28 October 312: Maxentius offers battle with Constantine outside the gates of Rome near the Milvian Bridge. Maxentius suffers total defeat, himself drowning in the Tiber.
It is at this point that the architecture of Rome (the city) begins to represent a pagan/Christian hybrid, with stylistic influence coming from the North (Treves Augustum [today's Trier, Germany]), Constantine's Imperial capital, and from the East (Nicomedia [today's Izmet, Turkey]), the Roman Empire's power center since c. 280 AD.

left: The Circus of Maxentius and the Mausoleum of Romulus (son of Maxentius) (c. 310 AD), on the Appian Way.
center: The 'basilica' of Sts. Peter and Marcellinus (c. 314 AD) and the Mausoleum of Helena (mother of Constantine) (326 AD).
right: The 'basilica' of St. Agnes (c. 314 AD) and the Mausoleum of Constantina (daughter of Constantine) (c. 345 AD).
The three complexes, displayed here at the same scale with true north up, demonstrate how the tombs remained more or less the same, i.e., substantial round, domed structures, but the pagan funereal circus has morphed into a circus-shaped covered graveyard where feasts were held on the respective saint's death ('feast') day.

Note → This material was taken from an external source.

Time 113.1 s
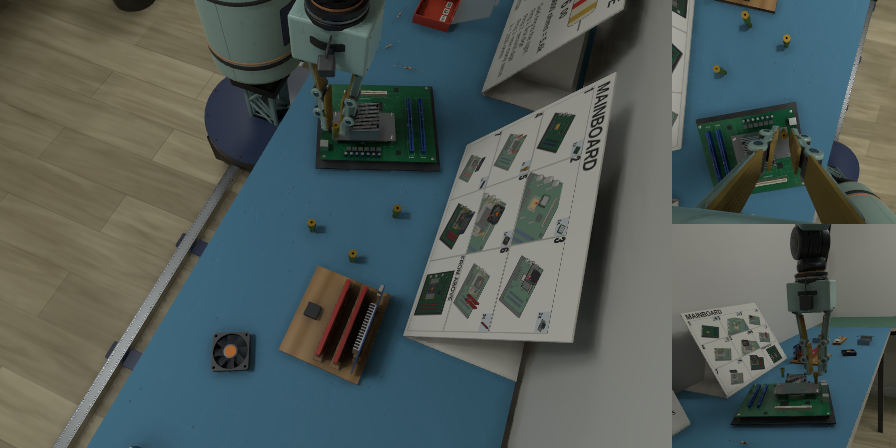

It is on record that the yearly commemorative feasts of saintly death days quickly evolved into quite exorbitant, if not all out drunken, several-day-long affairs, thus, by the beginning of the fifth century, Rome's somewhat unique circus-shaped basilica/graveyards were deemed inappropriate for 'church' architecture, closely coinciding with (St.) Augustine's writing of The City of God Against the Pagans.


General view of the ancient quarter of the Vatican in the 2nd century.
from Paul-Marie Letarouilly, Le Vatican (1882).